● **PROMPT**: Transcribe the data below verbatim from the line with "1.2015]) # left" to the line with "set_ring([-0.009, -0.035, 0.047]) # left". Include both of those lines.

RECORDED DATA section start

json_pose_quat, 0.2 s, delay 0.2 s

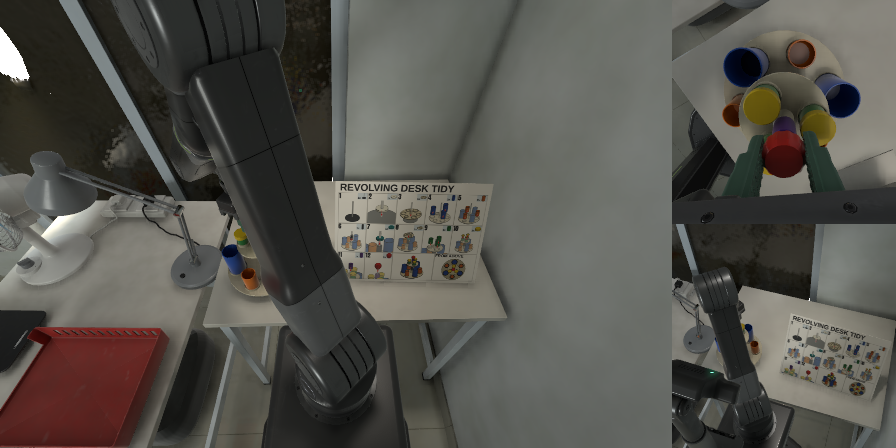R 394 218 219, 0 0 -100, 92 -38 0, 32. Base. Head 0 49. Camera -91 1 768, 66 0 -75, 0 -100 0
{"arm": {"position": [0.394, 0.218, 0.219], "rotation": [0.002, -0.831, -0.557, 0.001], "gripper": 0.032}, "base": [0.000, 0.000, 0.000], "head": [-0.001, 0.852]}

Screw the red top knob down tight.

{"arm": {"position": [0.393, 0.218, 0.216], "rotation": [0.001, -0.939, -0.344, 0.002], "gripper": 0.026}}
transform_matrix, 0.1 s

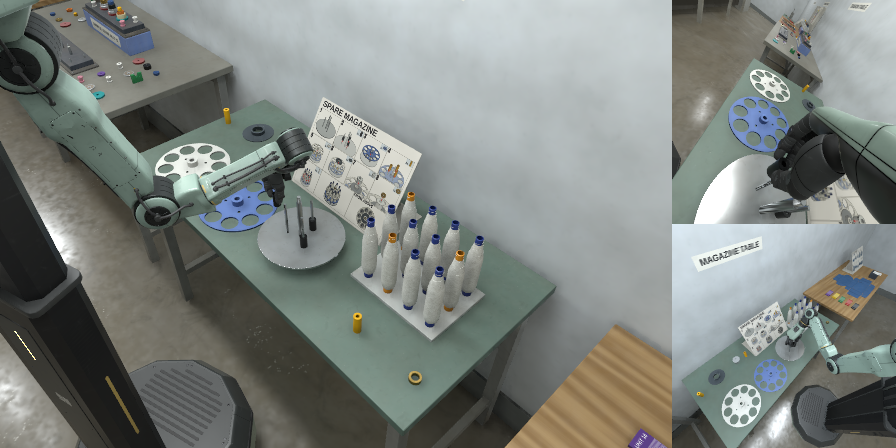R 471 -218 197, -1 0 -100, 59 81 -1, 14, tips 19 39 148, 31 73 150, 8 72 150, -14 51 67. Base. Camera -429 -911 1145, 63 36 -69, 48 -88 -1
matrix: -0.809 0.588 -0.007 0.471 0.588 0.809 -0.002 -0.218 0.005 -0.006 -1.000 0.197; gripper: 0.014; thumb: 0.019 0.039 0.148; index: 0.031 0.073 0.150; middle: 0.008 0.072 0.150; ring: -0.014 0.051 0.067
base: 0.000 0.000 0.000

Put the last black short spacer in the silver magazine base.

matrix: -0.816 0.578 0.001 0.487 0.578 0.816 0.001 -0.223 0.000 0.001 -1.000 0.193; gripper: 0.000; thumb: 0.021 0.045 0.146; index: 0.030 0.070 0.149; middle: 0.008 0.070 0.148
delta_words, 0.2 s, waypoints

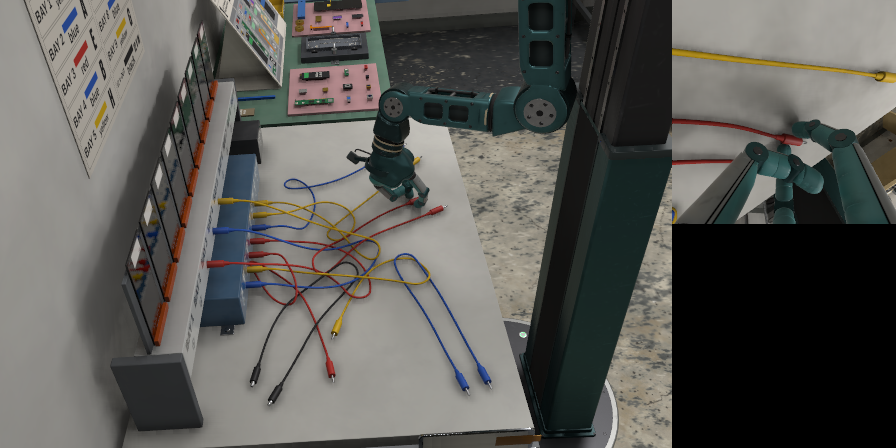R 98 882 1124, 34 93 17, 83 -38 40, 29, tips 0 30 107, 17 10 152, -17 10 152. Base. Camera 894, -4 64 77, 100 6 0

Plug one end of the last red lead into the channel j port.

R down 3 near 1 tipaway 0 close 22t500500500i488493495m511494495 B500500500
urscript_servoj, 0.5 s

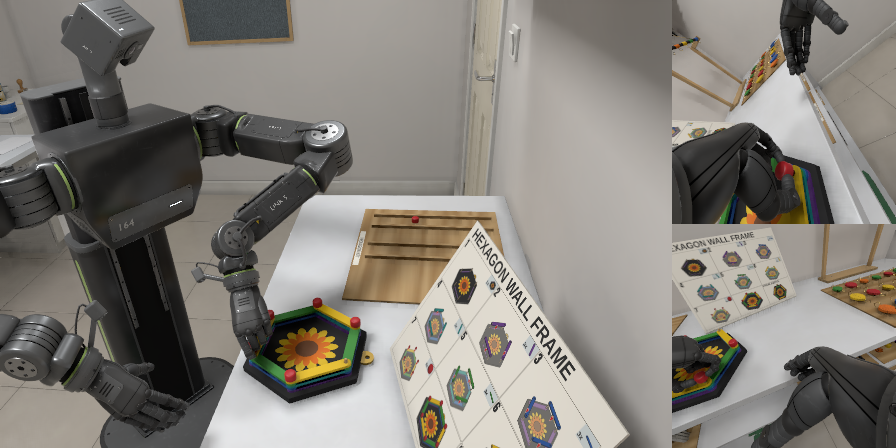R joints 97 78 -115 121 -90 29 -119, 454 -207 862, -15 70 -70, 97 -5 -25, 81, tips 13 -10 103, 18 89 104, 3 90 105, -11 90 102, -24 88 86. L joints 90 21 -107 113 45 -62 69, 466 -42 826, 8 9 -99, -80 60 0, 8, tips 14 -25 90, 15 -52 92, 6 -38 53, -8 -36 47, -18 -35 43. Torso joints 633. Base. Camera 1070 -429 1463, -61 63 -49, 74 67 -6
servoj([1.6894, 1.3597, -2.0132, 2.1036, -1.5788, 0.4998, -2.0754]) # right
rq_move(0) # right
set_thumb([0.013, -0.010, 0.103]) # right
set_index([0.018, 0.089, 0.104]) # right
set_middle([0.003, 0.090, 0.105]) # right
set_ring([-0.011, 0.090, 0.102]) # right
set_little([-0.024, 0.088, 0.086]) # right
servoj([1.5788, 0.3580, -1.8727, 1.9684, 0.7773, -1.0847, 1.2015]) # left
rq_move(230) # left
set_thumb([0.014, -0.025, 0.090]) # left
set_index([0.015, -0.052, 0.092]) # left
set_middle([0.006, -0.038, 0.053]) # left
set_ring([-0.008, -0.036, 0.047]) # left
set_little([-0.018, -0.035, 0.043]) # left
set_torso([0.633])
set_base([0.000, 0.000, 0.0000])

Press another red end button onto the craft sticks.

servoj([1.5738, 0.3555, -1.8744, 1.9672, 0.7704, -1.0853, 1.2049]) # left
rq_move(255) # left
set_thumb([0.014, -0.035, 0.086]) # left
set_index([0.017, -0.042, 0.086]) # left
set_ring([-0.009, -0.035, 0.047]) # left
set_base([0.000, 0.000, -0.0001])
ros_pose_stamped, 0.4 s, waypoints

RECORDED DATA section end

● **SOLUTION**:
servoj([1.5788, 0.3580, -1.8727, 1.9684, 0.7773, -1.0847, 1.2015]) # left
rq_move(230) # left
set_thumb([0.014, -0.025, 0.090]) # left
set_index([0.015, -0.052, 0.092]) # left
set_middle([0.006, -0.038, 0.053]) # left
set_ring([-0.008, -0.036, 0.047]) # left
set_little([-0.018, -0.035, 0.043]) # left
set_torso([0.633])
set_base([0.000, 0.000, 0.0000])

Press another red end button onto the craft sticks.

servoj([1.5738, 0.3555, -1.8744, 1.9672, 0.7704, -1.0853, 1.2049]) # left
rq_move(255) # left
set_thumb([0.014, -0.035, 0.086]) # left
set_index([0.017, -0.042, 0.086]) # left
set_ring([-0.009, -0.035, 0.047]) # left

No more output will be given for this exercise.